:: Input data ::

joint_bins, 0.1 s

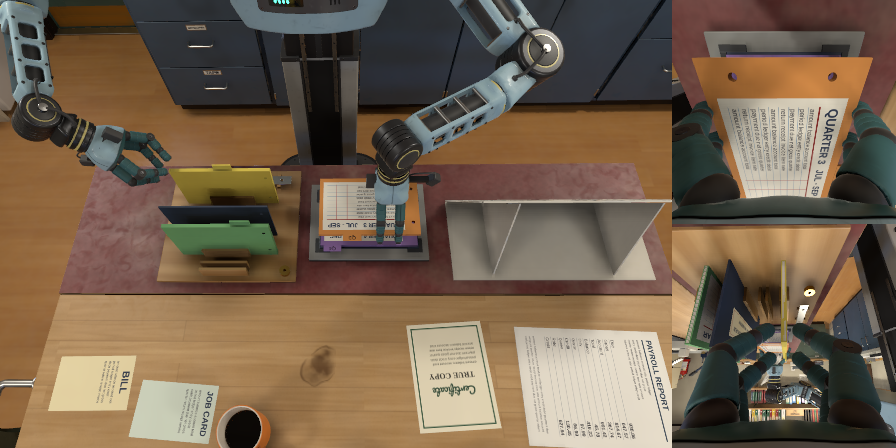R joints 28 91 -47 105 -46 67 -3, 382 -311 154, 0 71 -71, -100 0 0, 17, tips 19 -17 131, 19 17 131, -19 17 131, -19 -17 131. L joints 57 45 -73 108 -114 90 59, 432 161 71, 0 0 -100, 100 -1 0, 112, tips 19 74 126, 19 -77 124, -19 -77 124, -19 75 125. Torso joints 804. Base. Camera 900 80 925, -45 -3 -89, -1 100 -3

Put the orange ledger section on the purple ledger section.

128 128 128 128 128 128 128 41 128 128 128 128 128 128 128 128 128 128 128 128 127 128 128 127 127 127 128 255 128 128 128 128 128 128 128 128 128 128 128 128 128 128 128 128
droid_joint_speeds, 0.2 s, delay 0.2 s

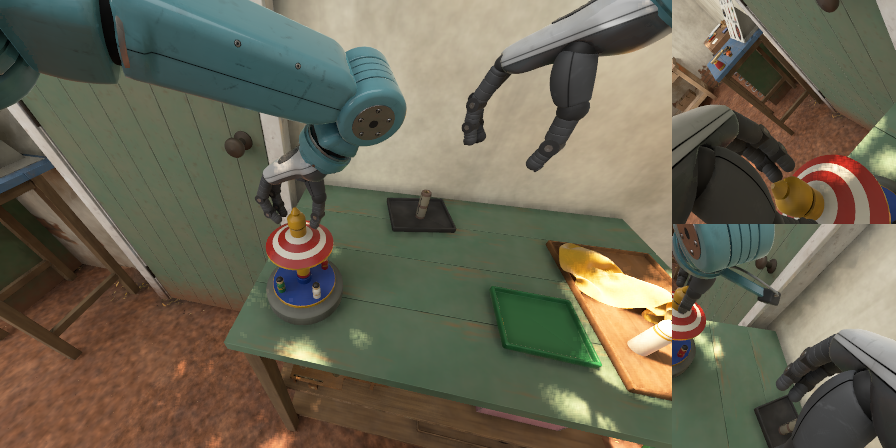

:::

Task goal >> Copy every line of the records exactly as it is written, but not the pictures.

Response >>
joint_bins, 0.1 s

R joints 28 91 -47 105 -46 67 -3, 382 -311 154, 0 71 -71, -100 0 0, 17, tips 19 -17 131, 19 17 131, -19 17 131, -19 -17 131. L joints 57 45 -73 108 -114 90 59, 432 161 71, 0 0 -100, 100 -1 0, 112, tips 19 74 126, 19 -77 124, -19 -77 124, -19 75 125. Torso joints 804. Base. Camera 900 80 925, -45 -3 -89, -1 100 -3

Put the orange ledger section on the purple ledger section.

128 128 128 128 128 128 128 41 128 128 128 128 128 128 128 128 128 128 128 128 127 128 128 127 127 127 128 255 128 128 128 128 128 128 128 128 128 128 128 128 128 128 128 128
droid_joint_speeds, 0.2 s, delay 0.2 s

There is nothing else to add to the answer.